Most of the liberal hawk bloggers (I'd probably classify myself that way generally, if not necessarily on this issue) have left the room (CalPundit, Josh Marshall, Agonist). Matthew Yglesias and Mark Kleiman are still trying to hold on.
What I'd like to do is hear some fleshed-out alternatives to war, now that we've gotten ourselves into this position. Starting from where we are right now, what would YOU do in Bush's position? How would you get us out of this?
If I were president I would go to war. I have no doubts about my good faith, my intentions, or my ability to handle the aftermath of war wisely. It seems to me that, done right, invading Iraq even at this point could do the world a great deal of good.
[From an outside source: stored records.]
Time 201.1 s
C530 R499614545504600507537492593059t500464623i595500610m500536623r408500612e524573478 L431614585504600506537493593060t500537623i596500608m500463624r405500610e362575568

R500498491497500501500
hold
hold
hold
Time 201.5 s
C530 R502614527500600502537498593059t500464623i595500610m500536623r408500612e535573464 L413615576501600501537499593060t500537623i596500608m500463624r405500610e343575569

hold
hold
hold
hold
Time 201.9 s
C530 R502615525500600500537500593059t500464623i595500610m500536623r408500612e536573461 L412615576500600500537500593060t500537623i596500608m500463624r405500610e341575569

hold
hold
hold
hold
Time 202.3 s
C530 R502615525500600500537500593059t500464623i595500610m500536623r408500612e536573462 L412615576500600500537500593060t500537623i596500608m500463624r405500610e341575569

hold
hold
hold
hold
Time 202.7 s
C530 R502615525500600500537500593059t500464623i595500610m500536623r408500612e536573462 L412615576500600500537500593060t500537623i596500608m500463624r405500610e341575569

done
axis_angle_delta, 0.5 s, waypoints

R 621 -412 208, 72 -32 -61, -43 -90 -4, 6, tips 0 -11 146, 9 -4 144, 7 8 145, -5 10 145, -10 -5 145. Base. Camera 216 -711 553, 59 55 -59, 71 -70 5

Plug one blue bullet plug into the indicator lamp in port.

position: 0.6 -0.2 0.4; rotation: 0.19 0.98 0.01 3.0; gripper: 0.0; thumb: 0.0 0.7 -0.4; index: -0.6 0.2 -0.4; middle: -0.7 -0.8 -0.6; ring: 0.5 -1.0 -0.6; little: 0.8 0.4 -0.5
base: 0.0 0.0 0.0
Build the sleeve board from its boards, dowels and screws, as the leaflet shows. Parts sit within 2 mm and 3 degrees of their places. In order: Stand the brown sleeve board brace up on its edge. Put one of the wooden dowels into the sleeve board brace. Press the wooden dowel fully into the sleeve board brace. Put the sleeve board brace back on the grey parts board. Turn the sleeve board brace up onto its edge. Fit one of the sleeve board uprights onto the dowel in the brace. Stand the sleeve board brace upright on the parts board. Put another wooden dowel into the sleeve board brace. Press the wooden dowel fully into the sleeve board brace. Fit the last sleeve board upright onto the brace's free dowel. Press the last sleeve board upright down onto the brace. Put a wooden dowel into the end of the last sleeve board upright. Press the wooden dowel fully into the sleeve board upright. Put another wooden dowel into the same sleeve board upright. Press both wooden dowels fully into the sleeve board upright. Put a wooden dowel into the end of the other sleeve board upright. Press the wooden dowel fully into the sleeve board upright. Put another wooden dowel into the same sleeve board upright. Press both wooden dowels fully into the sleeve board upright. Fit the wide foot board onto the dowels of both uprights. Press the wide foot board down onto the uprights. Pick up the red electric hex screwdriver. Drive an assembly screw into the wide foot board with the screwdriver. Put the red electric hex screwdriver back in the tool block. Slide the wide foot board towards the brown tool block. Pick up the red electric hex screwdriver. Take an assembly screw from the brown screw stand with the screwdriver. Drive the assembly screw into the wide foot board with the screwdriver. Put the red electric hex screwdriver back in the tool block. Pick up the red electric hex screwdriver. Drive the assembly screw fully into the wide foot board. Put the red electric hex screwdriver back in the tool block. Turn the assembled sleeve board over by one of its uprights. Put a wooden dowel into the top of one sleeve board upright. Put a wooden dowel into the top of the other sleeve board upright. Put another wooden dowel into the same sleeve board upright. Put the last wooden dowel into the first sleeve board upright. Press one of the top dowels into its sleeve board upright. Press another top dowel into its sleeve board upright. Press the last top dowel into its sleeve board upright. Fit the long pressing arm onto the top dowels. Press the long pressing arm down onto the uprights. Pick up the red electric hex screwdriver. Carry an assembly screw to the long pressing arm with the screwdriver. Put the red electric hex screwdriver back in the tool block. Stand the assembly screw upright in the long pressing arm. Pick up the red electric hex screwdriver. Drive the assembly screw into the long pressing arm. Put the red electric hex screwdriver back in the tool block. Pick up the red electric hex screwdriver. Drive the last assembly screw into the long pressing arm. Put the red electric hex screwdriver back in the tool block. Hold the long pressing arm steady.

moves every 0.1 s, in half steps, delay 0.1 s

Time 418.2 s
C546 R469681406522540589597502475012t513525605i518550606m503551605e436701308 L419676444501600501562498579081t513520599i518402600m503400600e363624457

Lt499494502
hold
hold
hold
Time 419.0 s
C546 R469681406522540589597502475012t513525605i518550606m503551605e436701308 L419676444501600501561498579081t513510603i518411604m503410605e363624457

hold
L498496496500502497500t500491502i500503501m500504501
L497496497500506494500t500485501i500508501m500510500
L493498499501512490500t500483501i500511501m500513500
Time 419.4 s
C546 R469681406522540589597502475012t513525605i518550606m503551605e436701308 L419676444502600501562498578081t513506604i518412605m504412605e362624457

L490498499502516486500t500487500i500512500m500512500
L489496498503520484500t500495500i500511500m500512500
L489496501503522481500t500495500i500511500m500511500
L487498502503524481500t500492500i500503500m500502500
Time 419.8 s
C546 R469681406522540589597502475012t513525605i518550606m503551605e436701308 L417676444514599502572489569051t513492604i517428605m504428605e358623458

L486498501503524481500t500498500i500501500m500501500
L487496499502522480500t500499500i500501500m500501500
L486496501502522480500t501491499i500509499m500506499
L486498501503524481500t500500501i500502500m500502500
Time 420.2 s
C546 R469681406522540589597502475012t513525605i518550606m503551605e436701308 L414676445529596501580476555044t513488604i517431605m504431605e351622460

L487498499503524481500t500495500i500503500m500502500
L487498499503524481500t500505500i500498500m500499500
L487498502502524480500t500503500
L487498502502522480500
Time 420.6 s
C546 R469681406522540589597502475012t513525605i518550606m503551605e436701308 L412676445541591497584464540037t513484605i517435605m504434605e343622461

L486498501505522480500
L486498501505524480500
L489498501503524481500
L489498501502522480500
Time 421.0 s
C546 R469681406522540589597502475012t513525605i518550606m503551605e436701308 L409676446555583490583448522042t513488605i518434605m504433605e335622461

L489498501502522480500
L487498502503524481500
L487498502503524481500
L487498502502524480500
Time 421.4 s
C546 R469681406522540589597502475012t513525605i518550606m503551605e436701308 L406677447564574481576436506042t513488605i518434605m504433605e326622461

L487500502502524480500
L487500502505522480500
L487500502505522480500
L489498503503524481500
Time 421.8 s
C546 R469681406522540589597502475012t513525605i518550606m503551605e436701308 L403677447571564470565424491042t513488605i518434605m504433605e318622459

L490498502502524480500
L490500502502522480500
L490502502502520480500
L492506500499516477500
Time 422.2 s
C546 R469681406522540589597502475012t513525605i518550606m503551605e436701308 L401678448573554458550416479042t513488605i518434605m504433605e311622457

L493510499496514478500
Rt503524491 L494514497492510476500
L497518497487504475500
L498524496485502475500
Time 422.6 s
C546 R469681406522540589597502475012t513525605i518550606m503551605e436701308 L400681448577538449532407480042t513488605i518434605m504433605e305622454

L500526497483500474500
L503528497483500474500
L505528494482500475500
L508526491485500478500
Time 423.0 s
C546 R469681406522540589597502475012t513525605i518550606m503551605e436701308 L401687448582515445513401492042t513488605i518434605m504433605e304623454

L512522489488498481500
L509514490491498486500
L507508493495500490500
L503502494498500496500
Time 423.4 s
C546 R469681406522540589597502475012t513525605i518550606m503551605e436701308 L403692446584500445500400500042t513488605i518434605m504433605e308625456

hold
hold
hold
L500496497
Similarly, if I were an influential advisor I would be advocating war and steering post-war policy in an appropriate direction.
The key thing here would be working to move Iraq toward a democratic federal state, consisting of a multitude (i.e., more than just three) provinces, over a period of several years.
It seems to me that the main risks this conflict brings are of tearing apart the good feelings that ought to exist between the United States and the other democracies of the world, but that global opinion could be brought around retrospectively by an appropriate postwar policy.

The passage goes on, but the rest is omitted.